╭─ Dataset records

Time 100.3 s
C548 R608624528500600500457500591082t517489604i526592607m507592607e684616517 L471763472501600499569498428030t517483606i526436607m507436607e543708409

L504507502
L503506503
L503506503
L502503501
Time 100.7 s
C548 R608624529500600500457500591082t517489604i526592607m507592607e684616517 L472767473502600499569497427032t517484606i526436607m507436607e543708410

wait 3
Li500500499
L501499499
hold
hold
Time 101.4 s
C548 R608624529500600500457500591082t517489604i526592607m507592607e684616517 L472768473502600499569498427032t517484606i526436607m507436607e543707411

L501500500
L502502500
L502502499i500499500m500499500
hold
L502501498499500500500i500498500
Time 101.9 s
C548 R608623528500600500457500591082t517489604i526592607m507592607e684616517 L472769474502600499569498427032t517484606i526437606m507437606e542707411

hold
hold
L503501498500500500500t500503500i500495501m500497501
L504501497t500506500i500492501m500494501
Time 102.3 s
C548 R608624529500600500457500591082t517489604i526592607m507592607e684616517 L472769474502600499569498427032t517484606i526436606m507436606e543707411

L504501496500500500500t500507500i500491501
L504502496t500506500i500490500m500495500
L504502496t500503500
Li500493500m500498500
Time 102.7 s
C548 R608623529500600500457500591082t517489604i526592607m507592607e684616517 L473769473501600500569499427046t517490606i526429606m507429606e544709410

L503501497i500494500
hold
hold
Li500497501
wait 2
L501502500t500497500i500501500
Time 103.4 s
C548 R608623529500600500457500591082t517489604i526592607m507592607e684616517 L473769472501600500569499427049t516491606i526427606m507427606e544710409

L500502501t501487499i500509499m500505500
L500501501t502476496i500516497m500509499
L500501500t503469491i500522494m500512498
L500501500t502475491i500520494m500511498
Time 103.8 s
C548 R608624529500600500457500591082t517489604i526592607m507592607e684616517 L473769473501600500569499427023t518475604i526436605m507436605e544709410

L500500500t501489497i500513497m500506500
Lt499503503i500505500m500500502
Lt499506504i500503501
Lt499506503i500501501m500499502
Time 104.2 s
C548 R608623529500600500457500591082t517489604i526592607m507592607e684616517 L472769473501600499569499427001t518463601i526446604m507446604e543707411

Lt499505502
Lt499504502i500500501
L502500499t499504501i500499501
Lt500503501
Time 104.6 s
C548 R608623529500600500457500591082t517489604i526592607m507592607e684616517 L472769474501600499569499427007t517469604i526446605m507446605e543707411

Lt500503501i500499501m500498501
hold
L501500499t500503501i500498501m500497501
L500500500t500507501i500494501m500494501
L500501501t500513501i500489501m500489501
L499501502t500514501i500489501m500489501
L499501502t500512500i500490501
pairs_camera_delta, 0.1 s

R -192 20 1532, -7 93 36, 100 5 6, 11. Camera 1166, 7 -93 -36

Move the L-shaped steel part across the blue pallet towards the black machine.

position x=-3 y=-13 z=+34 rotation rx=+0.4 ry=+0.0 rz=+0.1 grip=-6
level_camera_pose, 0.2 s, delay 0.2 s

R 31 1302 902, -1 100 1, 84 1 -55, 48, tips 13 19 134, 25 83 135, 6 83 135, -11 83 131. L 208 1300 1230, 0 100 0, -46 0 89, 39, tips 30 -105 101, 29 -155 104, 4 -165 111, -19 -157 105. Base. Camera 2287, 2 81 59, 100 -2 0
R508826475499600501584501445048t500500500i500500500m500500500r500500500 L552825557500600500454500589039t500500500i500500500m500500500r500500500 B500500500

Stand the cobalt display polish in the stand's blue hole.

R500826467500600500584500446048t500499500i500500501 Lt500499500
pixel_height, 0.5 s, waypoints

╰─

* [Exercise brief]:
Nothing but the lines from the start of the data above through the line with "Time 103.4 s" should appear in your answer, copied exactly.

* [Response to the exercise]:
Time 100.3 s
C548 R608624528500600500457500591082t517489604i526592607m507592607e684616517 L471763472501600499569498428030t517483606i526436607m507436607e543708409

L504507502
L503506503
L503506503
L502503501
Time 100.7 s
C548 R608624529500600500457500591082t517489604i526592607m507592607e684616517 L472767473502600499569497427032t517484606i526436607m507436607e543708410

wait 3
Li500500499
L501499499
hold
hold
Time 101.4 s
C548 R608624529500600500457500591082t517489604i526592607m507592607e684616517 L472768473502600499569498427032t517484606i526436607m507436607e543707411

L501500500
L502502500
L502502499i500499500m500499500
hold
L502501498499500500500i500498500
Time 101.9 s
C548 R608623528500600500457500591082t517489604i526592607m507592607e684616517 L472769474502600499569498427032t517484606i526437606m507437606e542707411

hold
hold
L503501498500500500500t500503500i500495501m500497501
L504501497t500506500i500492501m500494501
Time 102.3 s
C548 R608624529500600500457500591082t517489604i526592607m507592607e684616517 L472769474502600499569498427032t517484606i526436606m507436606e543707411

L504501496500500500500t500507500i500491501
L504502496t500506500i500490500m500495500
L504502496t500503500
Li500493500m500498500
Time 102.7 s
C548 R608623529500600500457500591082t517489604i526592607m507592607e684616517 L473769473501600500569499427046t517490606i526429606m507429606e544709410

L503501497i500494500
hold
hold
Li500497501
wait 2
L501502500t500497500i500501500
Time 103.4 s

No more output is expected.